'Gone' is a VR TV series for Samsung's Gear headset

Virtual reality is for more than games. Movies and television studios will no doubt move to embrace the technology — 3D movies are already popular, after all, and at least one movie made for Oculus already exists. Gone, though, may prove to be the first successful episodic series produced for viewing through a dedicated headset...in this case, Samsung's Gear VR. The first episode will premiere on Tuesday.

Samsung has teamed with Skybound Entertainment to create Gone, a show about a mother trying to find her daughter. The episodes will be released on Samsung's Milk VR app where its smartphone owners can watch the episode through the company's own and newly launched virtual reality headset. Unlike traditional television, however, viewers will get to interact with the show.

In addition to looking around within the scenes as demonstrated in the video above, users will also be able to interact in limited degrees with the environment. For example, viewers will have the option to zoom in on "hotspots" — various cues or clues — that pertain to the overall storyline. This is described as a design choice where viewers are "sucked in" to those hotspots once they look at them.

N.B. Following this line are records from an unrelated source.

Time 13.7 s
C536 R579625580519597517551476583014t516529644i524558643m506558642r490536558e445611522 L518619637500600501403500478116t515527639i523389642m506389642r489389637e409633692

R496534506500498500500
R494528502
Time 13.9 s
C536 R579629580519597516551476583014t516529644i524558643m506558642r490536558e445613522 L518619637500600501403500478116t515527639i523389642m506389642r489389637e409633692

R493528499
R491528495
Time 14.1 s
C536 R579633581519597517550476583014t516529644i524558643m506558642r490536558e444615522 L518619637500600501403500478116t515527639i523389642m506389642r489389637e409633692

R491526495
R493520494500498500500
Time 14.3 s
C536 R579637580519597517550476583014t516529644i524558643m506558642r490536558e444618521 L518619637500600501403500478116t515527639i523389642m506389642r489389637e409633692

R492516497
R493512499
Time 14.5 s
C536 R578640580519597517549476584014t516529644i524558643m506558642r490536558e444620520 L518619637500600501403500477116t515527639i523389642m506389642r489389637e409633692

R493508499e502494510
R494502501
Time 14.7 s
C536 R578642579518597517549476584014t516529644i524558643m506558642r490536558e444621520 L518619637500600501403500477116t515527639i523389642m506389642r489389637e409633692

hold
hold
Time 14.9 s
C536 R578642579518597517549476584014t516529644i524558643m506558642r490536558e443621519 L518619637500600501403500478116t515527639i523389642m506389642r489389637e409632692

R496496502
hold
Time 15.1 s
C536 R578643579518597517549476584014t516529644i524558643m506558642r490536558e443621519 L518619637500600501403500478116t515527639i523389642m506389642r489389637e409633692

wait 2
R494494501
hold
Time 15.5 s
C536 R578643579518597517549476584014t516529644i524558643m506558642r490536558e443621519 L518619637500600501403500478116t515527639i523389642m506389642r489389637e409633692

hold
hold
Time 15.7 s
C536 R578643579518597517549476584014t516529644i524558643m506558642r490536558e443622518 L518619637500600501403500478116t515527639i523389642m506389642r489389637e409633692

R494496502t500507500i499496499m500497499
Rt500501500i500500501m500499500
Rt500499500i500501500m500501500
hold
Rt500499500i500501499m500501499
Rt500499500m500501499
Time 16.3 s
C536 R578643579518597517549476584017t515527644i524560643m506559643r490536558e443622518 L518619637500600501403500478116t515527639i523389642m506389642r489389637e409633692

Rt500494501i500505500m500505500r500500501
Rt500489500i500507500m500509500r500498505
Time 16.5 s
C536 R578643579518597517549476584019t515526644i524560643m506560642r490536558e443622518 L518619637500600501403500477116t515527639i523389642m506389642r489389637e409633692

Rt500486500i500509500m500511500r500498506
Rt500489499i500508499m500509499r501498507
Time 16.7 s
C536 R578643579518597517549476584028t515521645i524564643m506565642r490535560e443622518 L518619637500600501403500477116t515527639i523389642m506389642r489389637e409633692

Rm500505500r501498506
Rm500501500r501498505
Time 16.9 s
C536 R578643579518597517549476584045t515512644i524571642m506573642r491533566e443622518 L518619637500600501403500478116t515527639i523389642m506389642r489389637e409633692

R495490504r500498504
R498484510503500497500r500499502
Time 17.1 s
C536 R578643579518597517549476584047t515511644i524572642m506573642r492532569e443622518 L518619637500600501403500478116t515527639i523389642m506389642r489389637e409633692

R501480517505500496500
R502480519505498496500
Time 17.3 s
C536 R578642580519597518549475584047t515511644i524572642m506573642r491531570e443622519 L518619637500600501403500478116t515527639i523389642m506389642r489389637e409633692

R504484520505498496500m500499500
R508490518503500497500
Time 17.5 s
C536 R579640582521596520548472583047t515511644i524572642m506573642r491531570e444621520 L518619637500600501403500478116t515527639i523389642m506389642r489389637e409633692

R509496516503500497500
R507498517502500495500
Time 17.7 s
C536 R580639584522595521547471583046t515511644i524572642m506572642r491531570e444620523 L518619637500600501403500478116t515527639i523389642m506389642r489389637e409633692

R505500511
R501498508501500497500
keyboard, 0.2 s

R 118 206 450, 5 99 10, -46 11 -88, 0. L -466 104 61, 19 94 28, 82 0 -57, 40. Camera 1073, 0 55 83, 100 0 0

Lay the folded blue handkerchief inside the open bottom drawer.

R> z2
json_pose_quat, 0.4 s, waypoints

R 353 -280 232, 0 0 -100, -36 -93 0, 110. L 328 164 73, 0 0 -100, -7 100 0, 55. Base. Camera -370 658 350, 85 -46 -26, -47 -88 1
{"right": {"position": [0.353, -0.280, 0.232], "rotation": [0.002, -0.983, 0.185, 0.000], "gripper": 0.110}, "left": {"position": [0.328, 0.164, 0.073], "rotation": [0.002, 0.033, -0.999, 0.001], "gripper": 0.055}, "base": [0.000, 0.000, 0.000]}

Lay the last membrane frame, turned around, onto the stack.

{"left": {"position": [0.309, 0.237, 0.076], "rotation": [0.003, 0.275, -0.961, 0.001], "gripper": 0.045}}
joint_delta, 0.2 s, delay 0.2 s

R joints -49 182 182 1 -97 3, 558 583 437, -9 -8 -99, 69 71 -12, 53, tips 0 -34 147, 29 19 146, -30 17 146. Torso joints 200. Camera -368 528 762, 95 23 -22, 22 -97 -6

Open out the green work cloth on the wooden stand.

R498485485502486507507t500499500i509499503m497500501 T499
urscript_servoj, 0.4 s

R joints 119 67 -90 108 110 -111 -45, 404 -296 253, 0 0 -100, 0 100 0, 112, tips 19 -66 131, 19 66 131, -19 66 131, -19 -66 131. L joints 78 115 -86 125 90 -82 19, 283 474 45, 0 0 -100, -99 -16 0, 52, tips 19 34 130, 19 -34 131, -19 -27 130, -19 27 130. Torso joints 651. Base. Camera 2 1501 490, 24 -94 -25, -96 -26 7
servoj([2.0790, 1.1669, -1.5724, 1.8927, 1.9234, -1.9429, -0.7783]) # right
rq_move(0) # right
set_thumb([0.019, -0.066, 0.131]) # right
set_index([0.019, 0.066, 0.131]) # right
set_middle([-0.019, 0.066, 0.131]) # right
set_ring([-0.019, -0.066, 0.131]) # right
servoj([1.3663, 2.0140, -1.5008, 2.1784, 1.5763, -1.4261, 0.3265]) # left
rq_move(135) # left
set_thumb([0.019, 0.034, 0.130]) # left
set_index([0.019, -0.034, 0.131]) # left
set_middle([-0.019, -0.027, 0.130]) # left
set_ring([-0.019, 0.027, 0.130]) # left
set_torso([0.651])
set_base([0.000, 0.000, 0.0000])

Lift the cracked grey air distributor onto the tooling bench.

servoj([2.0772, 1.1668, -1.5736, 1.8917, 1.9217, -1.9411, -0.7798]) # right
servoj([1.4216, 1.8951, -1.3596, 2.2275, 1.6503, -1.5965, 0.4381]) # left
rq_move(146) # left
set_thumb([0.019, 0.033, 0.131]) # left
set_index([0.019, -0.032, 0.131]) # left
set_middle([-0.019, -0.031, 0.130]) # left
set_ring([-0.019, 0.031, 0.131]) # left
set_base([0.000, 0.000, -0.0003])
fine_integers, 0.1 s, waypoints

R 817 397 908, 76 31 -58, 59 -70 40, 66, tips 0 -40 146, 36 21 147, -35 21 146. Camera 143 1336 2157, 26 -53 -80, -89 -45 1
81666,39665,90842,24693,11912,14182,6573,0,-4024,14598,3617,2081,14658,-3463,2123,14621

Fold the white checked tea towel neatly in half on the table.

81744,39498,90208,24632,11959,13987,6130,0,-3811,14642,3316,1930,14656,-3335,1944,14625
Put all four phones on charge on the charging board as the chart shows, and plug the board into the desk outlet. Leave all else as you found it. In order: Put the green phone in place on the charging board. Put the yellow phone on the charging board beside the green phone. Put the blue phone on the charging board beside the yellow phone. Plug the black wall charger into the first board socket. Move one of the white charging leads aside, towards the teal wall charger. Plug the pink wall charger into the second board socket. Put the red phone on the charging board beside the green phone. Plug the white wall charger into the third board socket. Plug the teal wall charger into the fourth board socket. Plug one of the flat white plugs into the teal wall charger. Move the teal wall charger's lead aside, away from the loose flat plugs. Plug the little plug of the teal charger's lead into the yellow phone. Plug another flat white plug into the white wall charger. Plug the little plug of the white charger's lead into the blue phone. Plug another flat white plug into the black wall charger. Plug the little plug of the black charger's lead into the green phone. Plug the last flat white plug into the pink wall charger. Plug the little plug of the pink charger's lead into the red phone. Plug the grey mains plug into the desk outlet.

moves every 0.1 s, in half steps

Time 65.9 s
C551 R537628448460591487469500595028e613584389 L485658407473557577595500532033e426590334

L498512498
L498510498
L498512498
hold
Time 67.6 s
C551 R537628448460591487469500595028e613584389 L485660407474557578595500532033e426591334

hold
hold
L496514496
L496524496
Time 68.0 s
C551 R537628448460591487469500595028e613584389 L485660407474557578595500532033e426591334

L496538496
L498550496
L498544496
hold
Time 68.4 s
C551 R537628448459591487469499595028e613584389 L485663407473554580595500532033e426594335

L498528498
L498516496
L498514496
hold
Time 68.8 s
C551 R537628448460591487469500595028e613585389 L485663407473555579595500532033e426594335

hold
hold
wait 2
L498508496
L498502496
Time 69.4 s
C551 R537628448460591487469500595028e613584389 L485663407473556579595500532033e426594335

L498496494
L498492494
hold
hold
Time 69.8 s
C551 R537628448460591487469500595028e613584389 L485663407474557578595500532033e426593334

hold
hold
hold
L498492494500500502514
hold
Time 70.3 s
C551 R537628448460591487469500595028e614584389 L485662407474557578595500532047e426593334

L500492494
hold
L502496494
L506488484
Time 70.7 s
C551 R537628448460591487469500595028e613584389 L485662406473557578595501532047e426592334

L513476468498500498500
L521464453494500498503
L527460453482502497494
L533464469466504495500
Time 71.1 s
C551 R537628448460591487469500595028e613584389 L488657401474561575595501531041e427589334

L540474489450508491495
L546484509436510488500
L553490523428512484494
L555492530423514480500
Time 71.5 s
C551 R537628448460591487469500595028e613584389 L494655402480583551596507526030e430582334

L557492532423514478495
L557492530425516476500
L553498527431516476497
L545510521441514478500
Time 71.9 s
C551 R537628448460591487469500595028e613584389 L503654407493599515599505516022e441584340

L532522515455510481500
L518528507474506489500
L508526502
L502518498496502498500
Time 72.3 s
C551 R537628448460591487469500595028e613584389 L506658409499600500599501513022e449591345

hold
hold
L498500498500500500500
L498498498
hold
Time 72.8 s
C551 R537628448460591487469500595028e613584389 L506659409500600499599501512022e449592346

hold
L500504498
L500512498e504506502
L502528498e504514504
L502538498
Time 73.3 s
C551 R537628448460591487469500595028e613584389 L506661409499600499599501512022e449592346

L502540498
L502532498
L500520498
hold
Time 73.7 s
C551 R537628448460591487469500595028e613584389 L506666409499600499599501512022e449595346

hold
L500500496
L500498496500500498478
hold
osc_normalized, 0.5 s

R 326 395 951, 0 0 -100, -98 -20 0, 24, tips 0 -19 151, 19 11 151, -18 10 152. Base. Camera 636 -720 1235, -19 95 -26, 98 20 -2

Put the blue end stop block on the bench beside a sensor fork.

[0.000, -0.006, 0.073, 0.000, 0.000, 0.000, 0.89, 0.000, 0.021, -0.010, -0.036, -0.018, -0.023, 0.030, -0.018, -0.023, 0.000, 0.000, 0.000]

Samsung's VP for Content Strategy Matt Apfel described this as, "You are on a bit of a scavenger hunt."

Hotspots stick around for a specific amount of time before disappearing, and content unlocked in them plays at the same speed as the rest of the plot, keeping them from being distracting. It's like changing your vantage point within the scene while that scene happens; someone who, via a hotspot, is given a different vantage point will see the same scene as those who didn't find the hotspot, perhaps finding clues about the story at the same time.

The creators had to toe a fine line between making the show interactive but not overwhelming viewers to the point that they ended up confused or disinterested. As well, the hotspots will shape the experience, but aren't so great as it turn the show into a "choose-your-own-adventure" experience. Still, viewers will be provided with a tutorial to help them understand how Gone plays out.